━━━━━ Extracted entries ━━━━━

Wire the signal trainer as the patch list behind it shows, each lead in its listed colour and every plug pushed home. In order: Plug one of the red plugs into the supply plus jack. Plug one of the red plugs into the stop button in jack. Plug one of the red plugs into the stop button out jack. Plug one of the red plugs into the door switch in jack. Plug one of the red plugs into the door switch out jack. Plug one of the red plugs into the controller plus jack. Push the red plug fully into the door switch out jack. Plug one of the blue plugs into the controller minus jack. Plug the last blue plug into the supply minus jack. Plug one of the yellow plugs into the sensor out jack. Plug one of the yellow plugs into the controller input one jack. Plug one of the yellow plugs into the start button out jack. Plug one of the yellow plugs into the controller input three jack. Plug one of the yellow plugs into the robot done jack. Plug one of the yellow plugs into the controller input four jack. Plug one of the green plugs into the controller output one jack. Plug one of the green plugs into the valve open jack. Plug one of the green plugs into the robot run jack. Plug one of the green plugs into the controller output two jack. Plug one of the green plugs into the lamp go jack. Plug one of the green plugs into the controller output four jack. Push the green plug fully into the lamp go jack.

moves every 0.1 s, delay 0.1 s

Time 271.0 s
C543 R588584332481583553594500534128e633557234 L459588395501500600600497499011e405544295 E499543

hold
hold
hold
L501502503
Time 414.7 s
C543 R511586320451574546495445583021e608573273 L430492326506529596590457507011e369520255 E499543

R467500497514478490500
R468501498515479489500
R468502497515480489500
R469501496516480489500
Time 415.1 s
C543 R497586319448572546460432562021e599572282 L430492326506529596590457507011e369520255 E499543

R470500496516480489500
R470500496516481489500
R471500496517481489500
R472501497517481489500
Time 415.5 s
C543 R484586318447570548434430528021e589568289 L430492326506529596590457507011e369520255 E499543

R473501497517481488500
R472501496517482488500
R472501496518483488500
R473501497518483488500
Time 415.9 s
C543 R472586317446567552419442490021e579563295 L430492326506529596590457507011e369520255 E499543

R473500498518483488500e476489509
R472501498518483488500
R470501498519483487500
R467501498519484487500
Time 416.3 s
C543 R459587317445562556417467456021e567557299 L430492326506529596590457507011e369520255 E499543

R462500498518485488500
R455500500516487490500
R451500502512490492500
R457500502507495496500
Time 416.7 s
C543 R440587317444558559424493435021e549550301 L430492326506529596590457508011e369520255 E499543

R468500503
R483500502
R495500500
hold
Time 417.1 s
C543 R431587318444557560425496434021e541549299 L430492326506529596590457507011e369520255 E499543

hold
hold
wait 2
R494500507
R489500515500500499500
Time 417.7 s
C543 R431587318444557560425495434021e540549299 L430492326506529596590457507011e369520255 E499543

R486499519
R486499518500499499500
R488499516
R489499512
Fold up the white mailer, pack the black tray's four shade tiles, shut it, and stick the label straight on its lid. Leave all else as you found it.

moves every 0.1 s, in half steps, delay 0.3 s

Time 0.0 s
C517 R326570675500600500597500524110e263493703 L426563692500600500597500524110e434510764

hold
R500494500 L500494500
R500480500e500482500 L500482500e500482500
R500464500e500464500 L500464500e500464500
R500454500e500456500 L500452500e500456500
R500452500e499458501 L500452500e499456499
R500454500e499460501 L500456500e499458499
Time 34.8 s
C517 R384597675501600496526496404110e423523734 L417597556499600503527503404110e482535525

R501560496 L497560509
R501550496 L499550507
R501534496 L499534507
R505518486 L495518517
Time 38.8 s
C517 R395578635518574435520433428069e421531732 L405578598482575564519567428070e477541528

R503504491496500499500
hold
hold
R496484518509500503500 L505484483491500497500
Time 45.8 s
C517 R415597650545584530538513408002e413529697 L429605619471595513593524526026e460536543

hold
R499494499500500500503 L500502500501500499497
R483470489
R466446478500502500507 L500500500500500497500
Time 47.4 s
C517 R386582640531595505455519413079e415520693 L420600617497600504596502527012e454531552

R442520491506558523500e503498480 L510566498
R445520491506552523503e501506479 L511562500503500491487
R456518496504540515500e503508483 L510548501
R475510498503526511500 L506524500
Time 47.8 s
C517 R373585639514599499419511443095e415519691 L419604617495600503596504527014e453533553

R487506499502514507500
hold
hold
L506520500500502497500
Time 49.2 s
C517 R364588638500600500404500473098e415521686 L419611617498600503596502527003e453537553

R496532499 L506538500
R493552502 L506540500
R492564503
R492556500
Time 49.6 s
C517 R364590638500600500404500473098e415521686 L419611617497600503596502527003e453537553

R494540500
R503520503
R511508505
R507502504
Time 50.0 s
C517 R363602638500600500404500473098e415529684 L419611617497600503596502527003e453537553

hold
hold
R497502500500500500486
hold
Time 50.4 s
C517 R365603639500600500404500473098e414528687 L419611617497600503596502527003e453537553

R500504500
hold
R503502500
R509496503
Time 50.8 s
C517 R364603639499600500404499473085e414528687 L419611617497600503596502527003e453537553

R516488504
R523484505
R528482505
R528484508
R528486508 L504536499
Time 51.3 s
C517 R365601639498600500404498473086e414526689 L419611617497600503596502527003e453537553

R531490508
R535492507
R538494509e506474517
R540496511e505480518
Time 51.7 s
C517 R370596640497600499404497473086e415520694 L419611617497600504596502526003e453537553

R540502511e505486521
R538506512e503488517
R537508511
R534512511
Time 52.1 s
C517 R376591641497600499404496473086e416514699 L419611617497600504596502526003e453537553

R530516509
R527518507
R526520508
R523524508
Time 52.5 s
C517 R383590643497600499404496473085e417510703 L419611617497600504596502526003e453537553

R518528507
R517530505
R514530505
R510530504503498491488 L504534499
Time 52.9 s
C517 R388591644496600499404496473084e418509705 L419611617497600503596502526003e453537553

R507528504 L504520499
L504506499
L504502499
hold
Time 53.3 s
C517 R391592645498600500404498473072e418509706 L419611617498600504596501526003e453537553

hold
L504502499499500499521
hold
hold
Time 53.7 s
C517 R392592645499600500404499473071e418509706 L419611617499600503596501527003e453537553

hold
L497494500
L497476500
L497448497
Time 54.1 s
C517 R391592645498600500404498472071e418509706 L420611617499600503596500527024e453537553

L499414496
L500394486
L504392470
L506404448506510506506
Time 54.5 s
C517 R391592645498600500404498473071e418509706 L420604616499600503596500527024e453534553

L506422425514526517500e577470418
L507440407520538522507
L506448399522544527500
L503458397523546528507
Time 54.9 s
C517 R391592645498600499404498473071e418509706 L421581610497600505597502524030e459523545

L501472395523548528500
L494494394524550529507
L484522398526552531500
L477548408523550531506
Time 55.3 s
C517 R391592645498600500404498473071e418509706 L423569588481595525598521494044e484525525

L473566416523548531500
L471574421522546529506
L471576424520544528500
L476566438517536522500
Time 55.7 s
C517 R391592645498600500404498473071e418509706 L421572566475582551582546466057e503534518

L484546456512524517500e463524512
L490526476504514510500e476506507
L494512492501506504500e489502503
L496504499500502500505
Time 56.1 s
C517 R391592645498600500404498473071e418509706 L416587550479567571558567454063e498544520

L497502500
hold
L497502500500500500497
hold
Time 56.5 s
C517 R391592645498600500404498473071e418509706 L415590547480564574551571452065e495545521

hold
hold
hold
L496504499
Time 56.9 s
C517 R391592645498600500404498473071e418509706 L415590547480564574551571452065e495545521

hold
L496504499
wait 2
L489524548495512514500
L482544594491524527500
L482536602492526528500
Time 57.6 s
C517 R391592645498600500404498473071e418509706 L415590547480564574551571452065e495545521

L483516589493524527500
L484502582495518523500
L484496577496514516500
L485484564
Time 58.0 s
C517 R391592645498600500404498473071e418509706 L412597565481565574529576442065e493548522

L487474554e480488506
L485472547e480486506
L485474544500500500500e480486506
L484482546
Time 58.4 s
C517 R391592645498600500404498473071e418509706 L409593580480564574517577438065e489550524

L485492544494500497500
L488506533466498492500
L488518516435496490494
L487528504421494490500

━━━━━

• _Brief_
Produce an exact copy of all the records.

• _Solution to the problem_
Wire the signal trainer as the patch list behind it shows, each lead in its listed colour and every plug pushed home. In order: Plug one of the red plugs into the supply plus jack. Plug one of the red plugs into the stop button in jack. Plug one of the red plugs into the stop button out jack. Plug one of the red plugs into the door switch in jack. Plug one of the red plugs into the door switch out jack. Plug one of the red plugs into the controller plus jack. Push the red plug fully into the door switch out jack. Plug one of the blue plugs into the controller minus jack. Plug the last blue plug into the supply minus jack. Plug one of the yellow plugs into the sensor out jack. Plug one of the yellow plugs into the controller input one jack. Plug one of the yellow plugs into the start button out jack. Plug one of the yellow plugs into the controller input three jack. Plug one of the yellow plugs into the robot done jack. Plug one of the yellow plugs into the controller input four jack. Plug one of the green plugs into the controller output one jack. Plug one of the green plugs into the valve open jack. Plug one of the green plugs into the robot run jack. Plug one of the green plugs into the controller output two jack. Plug one of the green plugs into the lamp go jack. Plug one of the green plugs into the controller output four jack. Push the green plug fully into the lamp go jack.

moves every 0.1 s, delay 0.1 s

Time 271.0 s
C543 R588584332481583553594500534128e633557234 L459588395501500600600497499011e405544295 E499543

hold
hold
hold
L501502503
Time 414.7 s
C543 R511586320451574546495445583021e608573273 L430492326506529596590457507011e369520255 E499543

R467500497514478490500
R468501498515479489500
R468502497515480489500
R469501496516480489500
Time 415.1 s
C543 R497586319448572546460432562021e599572282 L430492326506529596590457507011e369520255 E499543

R470500496516480489500
R470500496516481489500
R471500496517481489500
R472501497517481489500
Time 415.5 s
C543 R484586318447570548434430528021e589568289 L430492326506529596590457507011e369520255 E499543

R473501497517481488500
R472501496517482488500
R472501496518483488500
R473501497518483488500
Time 415.9 s
C543 R472586317446567552419442490021e579563295 L430492326506529596590457507011e369520255 E499543

R473500498518483488500e476489509
R472501498518483488500
R470501498519483487500
R467501498519484487500
Time 416.3 s
C543 R459587317445562556417467456021e567557299 L430492326506529596590457507011e369520255 E499543

R462500498518485488500
R455500500516487490500
R451500502512490492500
R457500502507495496500
Time 416.7 s
C543 R440587317444558559424493435021e549550301 L430492326506529596590457508011e369520255 E499543

R468500503
R483500502
R495500500
hold
Time 417.1 s
C543 R431587318444557560425496434021e541549299 L430492326506529596590457507011e369520255 E499543

hold
hold
wait 2
R494500507
R489500515500500499500
Time 417.7 s
C543 R431587318444557560425495434021e540549299 L430492326506529596590457507011e369520255 E499543

R486499519
R486499518500499499500
R488499516
R489499512
Fold up the white mailer, pack the black tray's four shade tiles, shut it, and stick the label straight on its lid. Leave all else as you found it.

moves every 0.1 s, in half steps, delay 0.3 s

Time 0.0 s
C517 R326570675500600500597500524110e263493703 L426563692500600500597500524110e434510764

hold
R500494500 L500494500
R500480500e500482500 L500482500e500482500
R500464500e500464500 L500464500e500464500
R500454500e500456500 L500452500e500456500
R500452500e499458501 L500452500e499456499
R500454500e499460501 L500456500e499458499
Time 34.8 s
C517 R384597675501600496526496404110e423523734 L417597556499600503527503404110e482535525

R501560496 L497560509
R501550496 L499550507
R501534496 L499534507
R505518486 L495518517
Time 38.8 s
C517 R395578635518574435520433428069e421531732 L405578598482575564519567428070e477541528

R503504491496500499500
hold
hold
R496484518509500503500 L505484483491500497500
Time 45.8 s
C517 R415597650545584530538513408002e413529697 L429605619471595513593524526026e460536543

hold
R499494499500500500503 L500502500501500499497
R483470489
R466446478500502500507 L500500500500500497500
Time 47.4 s
C517 R386582640531595505455519413079e415520693 L420600617497600504596502527012e454531552

R442520491506558523500e503498480 L510566498
R445520491506552523503e501506479 L511562500503500491487
R456518496504540515500e503508483 L510548501
R475510498503526511500 L506524500
Time 47.8 s
C517 R373585639514599499419511443095e415519691 L419604617495600503596504527014e453533553

R487506499502514507500
hold
hold
L506520500500502497500
Time 49.2 s
C517 R364588638500600500404500473098e415521686 L419611617498600503596502527003e453537553

R496532499 L506538500
R493552502 L506540500
R492564503
R492556500
Time 49.6 s
C517 R364590638500600500404500473098e415521686 L419611617497600503596502527003e453537553

R494540500
R503520503
R511508505
R507502504
Time 50.0 s
C517 R363602638500600500404500473098e415529684 L419611617497600503596502527003e453537553

hold
hold
R497502500500500500486
hold
Time 50.4 s
C517 R365603639500600500404500473098e414528687 L419611617497600503596502527003e453537553

R500504500
hold
R503502500
R509496503
Time 50.8 s
C517 R364603639499600500404499473085e414528687 L419611617497600503596502527003e453537553

R516488504
R523484505
R528482505
R528484508
R528486508 L504536499
Time 51.3 s
C517 R365601639498600500404498473086e414526689 L419611617497600503596502527003e453537553

R531490508
R535492507
R538494509e506474517
R540496511e505480518
Time 51.7 s
C517 R370596640497600499404497473086e415520694 L419611617497600504596502526003e453537553

R540502511e505486521
R538506512e503488517
R537508511
R534512511
Time 52.1 s
C517 R376591641497600499404496473086e416514699 L419611617497600504596502526003e453537553

R530516509
R527518507
R526520508
R523524508
Time 52.5 s
C517 R383590643497600499404496473085e417510703 L419611617497600504596502526003e453537553

R518528507
R517530505
R514530505
R510530504503498491488 L504534499
Time 52.9 s
C517 R388591644496600499404496473084e418509705 L419611617497600503596502526003e453537553

R507528504 L504520499
L504506499
L504502499
hold
Time 53.3 s
C517 R391592645498600500404498473072e418509706 L419611617498600504596501526003e453537553

hold
L504502499499500499521
hold
hold
Time 53.7 s
C517 R392592645499600500404499473071e418509706 L419611617499600503596501527003e453537553

hold
L497494500
L497476500
L497448497
Time 54.1 s
C517 R391592645498600500404498472071e418509706 L420611617499600503596500527024e453537553

L499414496
L500394486
L504392470
L506404448506510506506
Time 54.5 s
C517 R391592645498600500404498473071e418509706 L420604616499600503596500527024e453534553

L506422425514526517500e577470418
L507440407520538522507
L506448399522544527500
L503458397523546528507
Time 54.9 s
C517 R391592645498600499404498473071e418509706 L421581610497600505597502524030e459523545

L501472395523548528500
L494494394524550529507
L484522398526552531500
L477548408523550531506
Time 55.3 s
C517 R391592645498600500404498473071e418509706 L423569588481595525598521494044e484525525

L473566416523548531500
L471574421522546529506
L471576424520544528500
L476566438517536522500
Time 55.7 s
C517 R391592645498600500404498473071e418509706 L421572566475582551582546466057e503534518

L484546456512524517500e463524512
L490526476504514510500e476506507
L494512492501506504500e489502503
L496504499500502500505
Time 56.1 s
C517 R391592645498600500404498473071e418509706 L416587550479567571558567454063e498544520

L497502500
hold
L497502500500500500497
hold
Time 56.5 s
C517 R391592645498600500404498473071e418509706 L415590547480564574551571452065e495545521

hold
hold
hold
L496504499
Time 56.9 s
C517 R391592645498600500404498473071e418509706 L415590547480564574551571452065e495545521

hold
L496504499
wait 2
L489524548495512514500
L482544594491524527500
L482536602492526528500
Time 57.6 s
C517 R391592645498600500404498473071e418509706 L415590547480564574551571452065e495545521

L483516589493524527500
L484502582495518523500
L484496577496514516500
L485484564
Time 58.0 s
C517 R391592645498600500404498473071e418509706 L412597565481565574529576442065e493548522

L487474554e480488506
L485472547e480486506
L485474544500500500500e480486506
L484482546
Time 58.4 s
C517 R391592645498600500404498473071e418509706 L409593580480564574517577438065e489550524

L485492544494500497500
L488506533466498492500
L488518516435496490494
L487528504421494490500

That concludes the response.